The mechanical behaviour of masonry is characterized by the properties of its constituents (bricks and mortar joints) and their stacking mode. Structural failure mechanisms are strongly connected to the mesostructure of the material, with strong localization and damage-induced anisotropy.

The currently available numerical tools for this material are mostly based on approaches incorporating only one scale of representation. Mesoscopic models are used in order to study structural details with an explicit representation of the constituents and of their behaviour. The range of applicability of these descriptions is however restricted by computational costs. At the other end of the spectrum, macroscopic descriptions used in structural computations rely on phenomenological constitutive laws representing the collective behaviour of the constituents. As a result, these macroscopic models are difficult to identify and sometimes lead to wrong failure mode predictions.

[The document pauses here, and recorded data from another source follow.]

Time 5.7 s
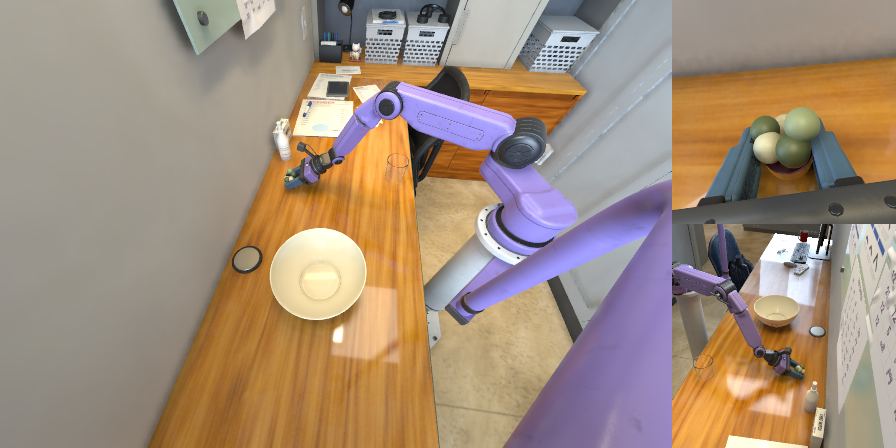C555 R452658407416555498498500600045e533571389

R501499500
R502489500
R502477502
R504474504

The purpose of this study is to bridge the gap between mesoscopic and macroscopic representations and to propose a computational methodology for the analysis of plane masonry walls. To overcome the drawbacks of existing approaches, a multi-scale framework is used which allows to include mesoscopic behaviour features in macroscopic descriptions, without the need for an a priori postulated macroscopic constitutive law. First, a mesoscopic constitutive description is defined for the quasi-brittle constituents of the masonry material, the failure of which mainly occurs through stiffness degradation. The mesoscopic description is therefore based on a scalar damage model. Plane stress and generalized plane state assumptions are used at the mesoscopic scale, leading to two-dimensional macroscopic continuum descriptions. Based on periodic homogenization techniques and unit cell computations, it is shown that the identified mesoscopic constitutive setting allows to reproduce the characteristic shape of (anisotropic) failure envelopes observed experimentally. The failure modes corresponding to various macroscopic loading directions are also shown to be correctly captured. The in-plane failure mechanisms are correctly represented by a plane stress description, while the generalized plane state assumption, introducing simplified three-dimensional effects, is shown to be needed to represent out-of-plane failure under biaxial compressive loading. Macroscopic damage-induced anisotropy resulting from the constituents' stacking mode in the material, which is complex to represent properly using macroscopic phenomenological constitutive equations, is here obtained in a natural fashion. The identified mesoscopic description is introduced in a scale transition procedure to infer the macroscopic response of the material. The first-order computational homogenization technique is used for this purpose to extract this response from unit cells. Damage localization eventually appears as a natural outcome of the quasi-brittle nature of the constituents. The onset of macroscopic localization is treated as a material bifurcation phenomenon and is detected from an eigenvalue analysis of the homogenized acoustic tensor obtained from the scale transition procedure together with a limit point criterion. The macroscopic localization orientations obtained with this type of detection are shown to be strongly related to the underlying mesostructural failure modes in the unit cells.

A well-posed macroscopic description is preserved by embedding localization bands at the macroscopic localization onset, with a width directly deduced from the initial periodicity of the mesostructure of the material. This allows to take into account the finite size of the fracturing zone in the macroscopic description. As a result of mesoscopic damage localization in narrow zones of the order of a mortar joint, the material response computationally deduced from unit cells may exhibit a snap-back behaviour. This precludes the use of such a response in the standard strain-driven multi-scale scheme.

Adaptations of the multi-scale framework required to treat the mesostructural response snap-back are proposed. This multi-scale framework is finally applied for a typical confined shear wall problem, which allows to verify its ability to represent complex structural failure modes.